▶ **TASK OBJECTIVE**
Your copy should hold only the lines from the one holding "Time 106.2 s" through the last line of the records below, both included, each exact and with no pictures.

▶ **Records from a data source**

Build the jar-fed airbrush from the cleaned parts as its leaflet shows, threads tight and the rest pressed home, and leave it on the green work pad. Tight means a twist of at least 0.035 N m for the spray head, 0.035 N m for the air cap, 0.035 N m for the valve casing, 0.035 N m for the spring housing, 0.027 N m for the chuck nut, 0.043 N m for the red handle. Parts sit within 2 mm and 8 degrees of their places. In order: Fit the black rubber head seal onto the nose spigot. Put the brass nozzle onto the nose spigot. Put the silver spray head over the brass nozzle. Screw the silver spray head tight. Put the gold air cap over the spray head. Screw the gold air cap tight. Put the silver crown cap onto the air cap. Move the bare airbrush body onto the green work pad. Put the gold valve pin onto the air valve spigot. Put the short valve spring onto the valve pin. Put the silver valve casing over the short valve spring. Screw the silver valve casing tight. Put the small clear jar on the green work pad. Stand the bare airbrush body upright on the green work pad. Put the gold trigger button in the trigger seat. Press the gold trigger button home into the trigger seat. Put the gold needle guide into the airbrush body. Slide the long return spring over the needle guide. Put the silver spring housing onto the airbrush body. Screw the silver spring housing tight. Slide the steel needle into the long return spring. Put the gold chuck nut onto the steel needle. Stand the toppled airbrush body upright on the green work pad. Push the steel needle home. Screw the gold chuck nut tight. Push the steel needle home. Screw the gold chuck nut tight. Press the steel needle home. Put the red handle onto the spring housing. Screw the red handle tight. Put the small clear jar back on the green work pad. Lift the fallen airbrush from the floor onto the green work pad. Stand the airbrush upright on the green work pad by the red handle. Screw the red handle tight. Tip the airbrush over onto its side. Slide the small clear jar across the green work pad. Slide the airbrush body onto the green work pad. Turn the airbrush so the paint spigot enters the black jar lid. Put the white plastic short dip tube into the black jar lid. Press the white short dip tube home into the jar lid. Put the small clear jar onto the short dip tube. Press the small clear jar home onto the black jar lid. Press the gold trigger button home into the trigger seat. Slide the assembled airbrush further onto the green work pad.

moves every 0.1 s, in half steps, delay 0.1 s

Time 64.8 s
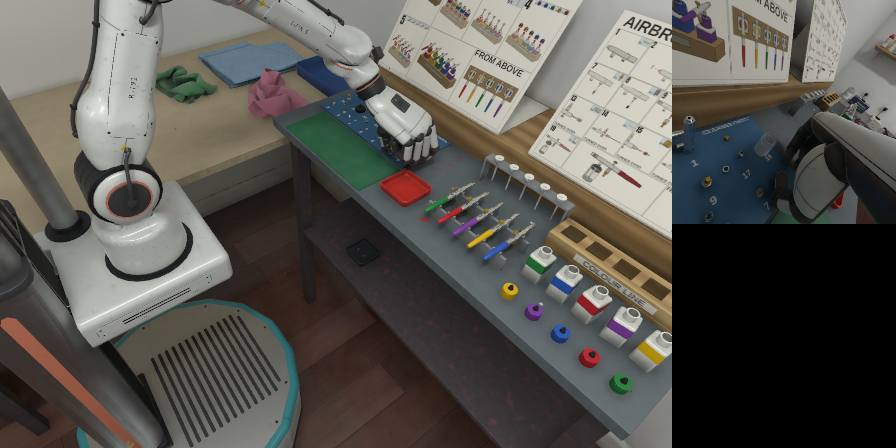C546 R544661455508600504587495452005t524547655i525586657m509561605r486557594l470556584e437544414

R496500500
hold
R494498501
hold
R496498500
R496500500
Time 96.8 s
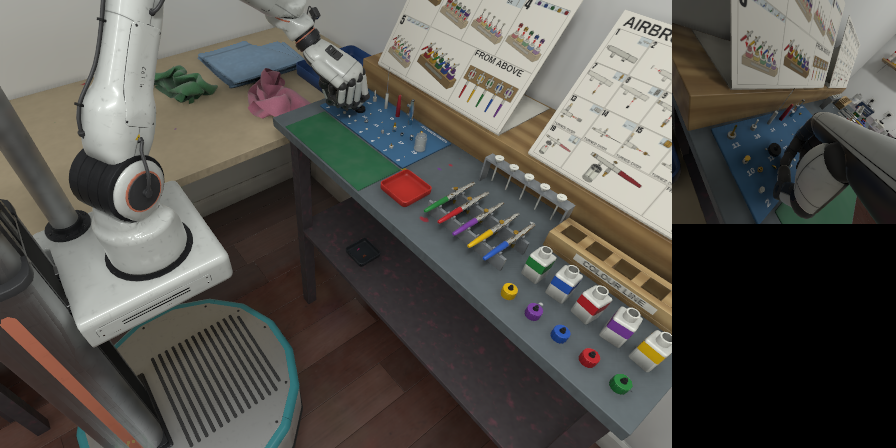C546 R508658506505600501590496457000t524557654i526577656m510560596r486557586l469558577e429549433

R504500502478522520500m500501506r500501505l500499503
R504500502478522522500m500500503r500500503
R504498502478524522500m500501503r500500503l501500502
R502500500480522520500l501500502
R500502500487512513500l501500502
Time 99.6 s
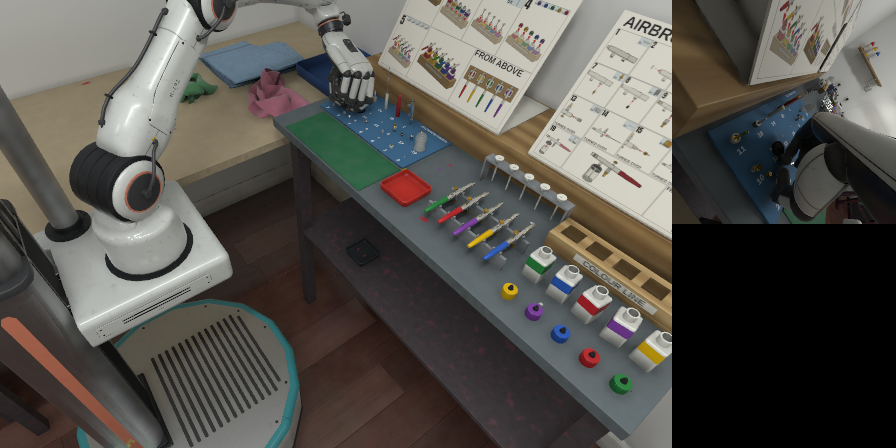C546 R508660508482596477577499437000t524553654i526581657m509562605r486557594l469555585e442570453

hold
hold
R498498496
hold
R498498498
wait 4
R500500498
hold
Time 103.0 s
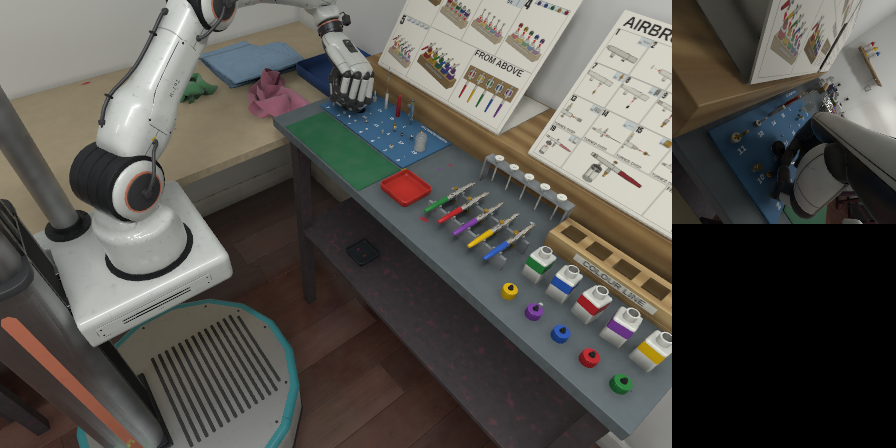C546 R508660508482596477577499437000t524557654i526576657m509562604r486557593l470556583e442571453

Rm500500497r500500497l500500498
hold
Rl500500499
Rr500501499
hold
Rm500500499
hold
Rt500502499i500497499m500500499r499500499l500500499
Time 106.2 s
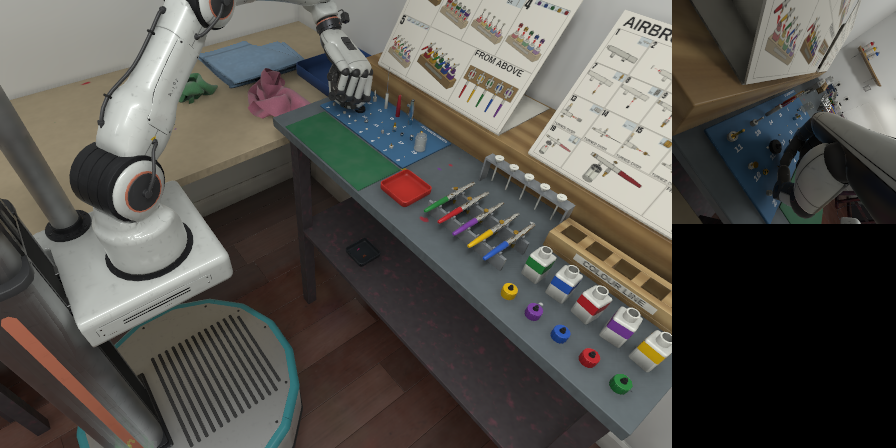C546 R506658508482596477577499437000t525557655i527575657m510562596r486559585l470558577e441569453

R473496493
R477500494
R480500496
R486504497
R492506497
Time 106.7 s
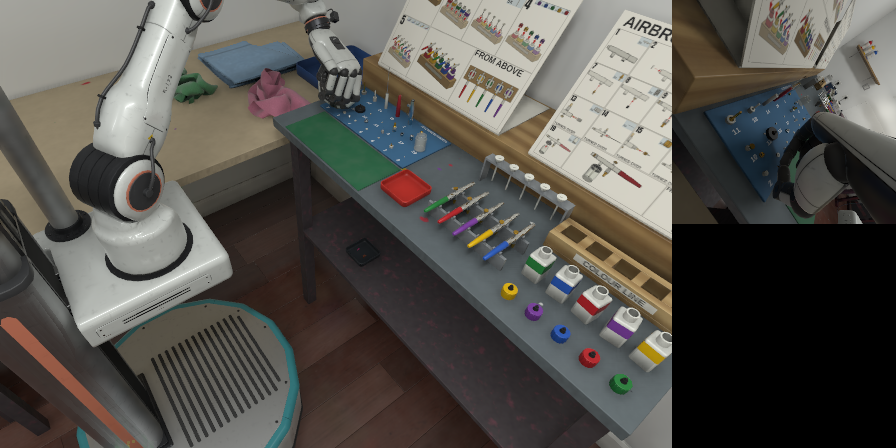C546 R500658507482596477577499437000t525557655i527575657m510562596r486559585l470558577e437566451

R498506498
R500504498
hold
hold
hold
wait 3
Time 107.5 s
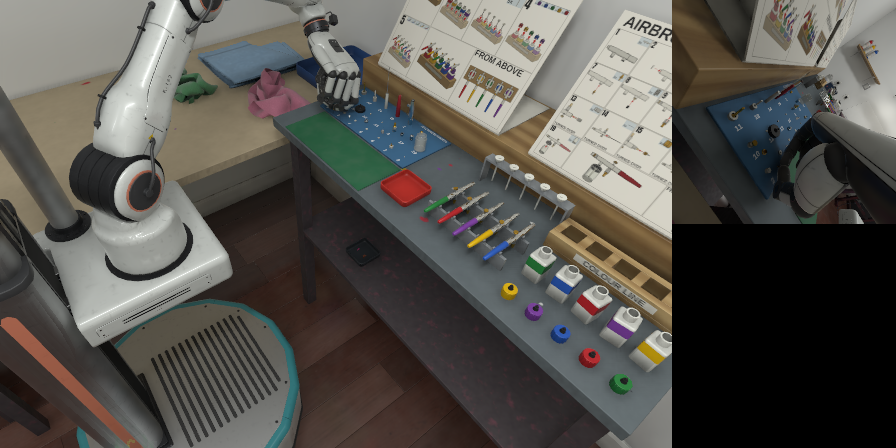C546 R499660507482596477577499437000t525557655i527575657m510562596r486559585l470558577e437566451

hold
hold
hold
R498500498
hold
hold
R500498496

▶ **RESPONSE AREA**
Time 106.2 s
C546 R506658508482596477577499437000t525557655i527575657m510562596r486559585l470558577e441569453

R473496493
R477500494
R480500496
R486504497
R492506497
Time 106.7 s
C546 R500658507482596477577499437000t525557655i527575657m510562596r486559585l470558577e437566451

R498506498
R500504498
hold
hold
hold
wait 3
Time 107.5 s
C546 R499660507482596477577499437000t525557655i527575657m510562596r486559585l470558577e437566451

hold
hold
hold
R498500498
hold
hold
R500498496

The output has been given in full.